A new study published in Neurology journal has found that dementia cases have decreased at an average of 13% every decade for people of European ancestry living in either the U.S. or Europe.
The researchers analyzed and aggregated the results of seven different European studies on dementia, giving them a look into dementia rates for 49,202 individuals older than 65 years throughout 1985 to 2015. They found that 4,253 (8.6%) of these people developed dementia, and the likelihood of developing the disease was increased with age. However, they also noticed that the rate of dementia among these individuals decreased at about 13% each decade. Should this trend continue steady, they predict that, by 2040, 15 million fewer people would develop dementia in high-income countries.
Though the researchers aren’t entirely sure why these rates have diminished over time, they believe that “several medical interventions” influencing health issues such as blood pressure, inflammation and cholesterol may have contributed.
“The steady decline in incidence over three decades suggests that preventive efforts involving lifestyle education and health interventions such as blood pressure control and antithrombotic medication can offset at least part of the growing burden of dementia from global gains in life expectancy,” Lori Chibnik, assistant professor in the Department of Epidemiology at Harvard Chan School, said in a press release.

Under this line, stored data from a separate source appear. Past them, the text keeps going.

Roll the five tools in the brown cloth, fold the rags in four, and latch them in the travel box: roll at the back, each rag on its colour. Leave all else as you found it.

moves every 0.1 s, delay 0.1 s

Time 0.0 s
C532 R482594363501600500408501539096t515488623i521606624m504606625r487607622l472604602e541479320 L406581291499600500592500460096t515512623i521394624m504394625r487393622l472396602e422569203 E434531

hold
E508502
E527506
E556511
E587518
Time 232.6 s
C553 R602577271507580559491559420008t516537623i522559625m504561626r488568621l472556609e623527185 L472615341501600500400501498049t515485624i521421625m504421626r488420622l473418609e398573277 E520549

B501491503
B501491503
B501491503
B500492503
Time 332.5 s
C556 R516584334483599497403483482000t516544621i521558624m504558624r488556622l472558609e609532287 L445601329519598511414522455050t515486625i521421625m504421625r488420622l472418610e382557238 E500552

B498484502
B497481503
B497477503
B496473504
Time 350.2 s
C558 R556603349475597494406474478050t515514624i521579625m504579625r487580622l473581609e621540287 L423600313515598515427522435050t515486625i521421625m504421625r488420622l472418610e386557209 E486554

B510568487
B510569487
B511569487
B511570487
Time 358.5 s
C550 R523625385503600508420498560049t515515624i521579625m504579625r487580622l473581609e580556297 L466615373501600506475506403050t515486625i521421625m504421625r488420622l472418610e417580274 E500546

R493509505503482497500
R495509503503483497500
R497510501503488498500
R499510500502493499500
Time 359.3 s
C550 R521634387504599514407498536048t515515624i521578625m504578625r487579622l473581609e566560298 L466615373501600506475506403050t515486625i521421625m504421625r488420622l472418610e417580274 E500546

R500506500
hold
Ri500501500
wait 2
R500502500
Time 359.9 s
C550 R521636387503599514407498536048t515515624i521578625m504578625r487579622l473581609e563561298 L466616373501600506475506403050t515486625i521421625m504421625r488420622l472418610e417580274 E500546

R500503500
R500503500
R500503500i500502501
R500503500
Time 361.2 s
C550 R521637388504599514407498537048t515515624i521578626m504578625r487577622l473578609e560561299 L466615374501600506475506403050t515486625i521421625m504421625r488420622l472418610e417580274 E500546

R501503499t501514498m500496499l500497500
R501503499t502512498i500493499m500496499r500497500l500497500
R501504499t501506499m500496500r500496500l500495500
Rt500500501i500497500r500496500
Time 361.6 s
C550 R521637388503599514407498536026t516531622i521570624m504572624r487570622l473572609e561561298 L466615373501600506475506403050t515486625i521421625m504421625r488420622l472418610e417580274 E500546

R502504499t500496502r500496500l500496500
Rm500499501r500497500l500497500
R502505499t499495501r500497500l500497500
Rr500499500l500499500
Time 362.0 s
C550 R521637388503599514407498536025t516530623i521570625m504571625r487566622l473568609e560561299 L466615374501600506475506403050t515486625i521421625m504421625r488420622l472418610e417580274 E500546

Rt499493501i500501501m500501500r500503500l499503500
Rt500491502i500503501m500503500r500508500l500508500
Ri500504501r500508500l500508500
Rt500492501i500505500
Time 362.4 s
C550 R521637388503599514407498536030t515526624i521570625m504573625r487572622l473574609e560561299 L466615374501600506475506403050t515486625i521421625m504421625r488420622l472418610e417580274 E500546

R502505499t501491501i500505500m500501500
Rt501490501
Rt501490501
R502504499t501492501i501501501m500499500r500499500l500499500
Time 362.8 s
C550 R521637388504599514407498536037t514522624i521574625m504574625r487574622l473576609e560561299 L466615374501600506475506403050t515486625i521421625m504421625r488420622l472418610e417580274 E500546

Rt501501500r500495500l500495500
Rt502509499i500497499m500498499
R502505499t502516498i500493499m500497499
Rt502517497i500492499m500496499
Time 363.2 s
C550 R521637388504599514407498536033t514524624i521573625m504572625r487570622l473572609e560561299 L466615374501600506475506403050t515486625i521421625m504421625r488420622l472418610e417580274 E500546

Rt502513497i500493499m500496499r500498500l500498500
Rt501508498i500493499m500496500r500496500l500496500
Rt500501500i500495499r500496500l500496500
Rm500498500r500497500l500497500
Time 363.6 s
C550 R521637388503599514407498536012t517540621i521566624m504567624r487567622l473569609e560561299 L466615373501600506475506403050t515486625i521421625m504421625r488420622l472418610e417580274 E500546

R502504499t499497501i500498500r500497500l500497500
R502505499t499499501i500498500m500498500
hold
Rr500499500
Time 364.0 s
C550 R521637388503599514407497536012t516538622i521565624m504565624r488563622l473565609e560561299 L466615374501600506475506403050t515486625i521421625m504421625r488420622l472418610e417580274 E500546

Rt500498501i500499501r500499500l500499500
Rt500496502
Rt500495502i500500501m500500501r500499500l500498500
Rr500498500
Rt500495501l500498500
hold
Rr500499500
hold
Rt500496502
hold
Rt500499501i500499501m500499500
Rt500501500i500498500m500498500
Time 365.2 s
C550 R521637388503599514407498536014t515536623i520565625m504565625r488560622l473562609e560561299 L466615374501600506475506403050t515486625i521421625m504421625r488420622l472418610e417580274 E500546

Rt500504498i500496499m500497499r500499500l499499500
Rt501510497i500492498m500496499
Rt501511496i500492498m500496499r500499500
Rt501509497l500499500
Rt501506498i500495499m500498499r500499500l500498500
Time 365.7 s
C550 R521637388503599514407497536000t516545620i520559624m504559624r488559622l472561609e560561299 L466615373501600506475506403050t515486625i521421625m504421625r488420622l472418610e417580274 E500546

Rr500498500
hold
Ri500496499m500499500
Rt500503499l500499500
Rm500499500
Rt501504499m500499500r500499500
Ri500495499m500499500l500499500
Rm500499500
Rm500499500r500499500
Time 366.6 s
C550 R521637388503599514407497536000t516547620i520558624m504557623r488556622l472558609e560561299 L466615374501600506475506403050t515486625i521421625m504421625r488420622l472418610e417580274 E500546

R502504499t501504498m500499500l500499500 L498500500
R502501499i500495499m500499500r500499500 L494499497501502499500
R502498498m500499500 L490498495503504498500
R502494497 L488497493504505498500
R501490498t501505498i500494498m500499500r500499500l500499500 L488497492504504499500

“Providing this evidence is the first step toward elucidating the factors at play behind that decline and eventually effective interventions to promote brain health.”
More specifically, the researchers discovered that incidence of dementia substantially decreased in men (24%) as compared to women (8%). However, due to the ethnic nature of those who participated in the study, the results currently can only apply to those of European ancestry until another study is completed that includes more diverse populations.